Связист – не разведчик, не боец группы захвата. Занятие в самый раз для девушки, не требующее изнурительных тренировок и запредельного риска. Но война есть война. На войне нет места слабым, нерешительным и вообще сопливым. Они погибают первыми. Сильные тоже гибнут, но шанс выжить у них больше. За три с половиной года войны в полку сменилось немало связистов. Кто-то погиб, кто-то уехал на родину, не выдержав тягот, кто-то пропал – заблудился, замерз, сожран хищниками или угодил в плен. Тереза оставалась в строю. Год за годом выигрывала естественный отбор, приобретая качества, важные для выживания. Побегай десятки километров по бездорожью с оборудованием за спиной, волей-неволей станешь неутомимой и выносливой.
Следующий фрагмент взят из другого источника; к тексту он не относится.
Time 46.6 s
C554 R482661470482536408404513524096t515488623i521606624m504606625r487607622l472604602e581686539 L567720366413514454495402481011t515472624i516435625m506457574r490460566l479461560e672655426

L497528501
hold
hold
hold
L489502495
И врагов на своем пути встретишь не раз. Она привыкла стрелять, не раздумывая о гуманизме, и бить в полную силу, не беспокоясь о наносимых травмах. По колеблющимся и сомневающимся давно родня плачет.
Видимо, настал и ее срок. Командование, наверное, распорядилось прочесать маршрут ее отряда. Тела ребят найдут, если их не растащит зверье. А ее запишут в пропавшие без вести.
Но она еще жива. А пока жива – не покорится. Пусть эти гнусные пираты выкусят! Кое-кому из них она уже неплохо накостыляла.
Сейчас в ее нелегкой борьбе настала передышка. Тереза лежала под одеялом в чистой мягкой постели, и это было приятно. Но боль не проходила, и она постанывала сквозь зубы. Губы пересохли.
В поле зрения возникла чашка. Красная, в белый горошек. Ее держал сероволосый пират, встревоженно наклонившись к ней. На его физиономии красовался качественный кровоподтек, и она невольно ухмыльнулась. Он нахмурился.
– Пей, – сказал он. – Это вода с лекарством. Не отравлено, не бойся.
Что ж, ничего страшного не случится, если она примет воду из его рук. Она потянулась губами к чашке, и сероволосый заботливо поддержал ее голову, поднеся чашку так, чтобы ей было удобнее. Она пила медленно, глотала с трудом. Потом откинулась на подушку.
– У тебя был доктор, – сказал он. – Обработал раны. Что с тобой произошло?
– Тебе какая разница, пират? – выдавила она.
Он изумленно воззрился на нее.
– Я не пират! Я честный гражданин Союза Тикви. Меня зовут Рино Ильтен.
– Плевать мне, как тебя зовут, – буркнула она.
Союз Тикви? Что это такое? Название не было на слуху, но Терезе казалось, будто она что-то слышала о Тикви. Не читала, не видела в интернете, а именно слыхала краем уха. То ли анекдот, то ли байку.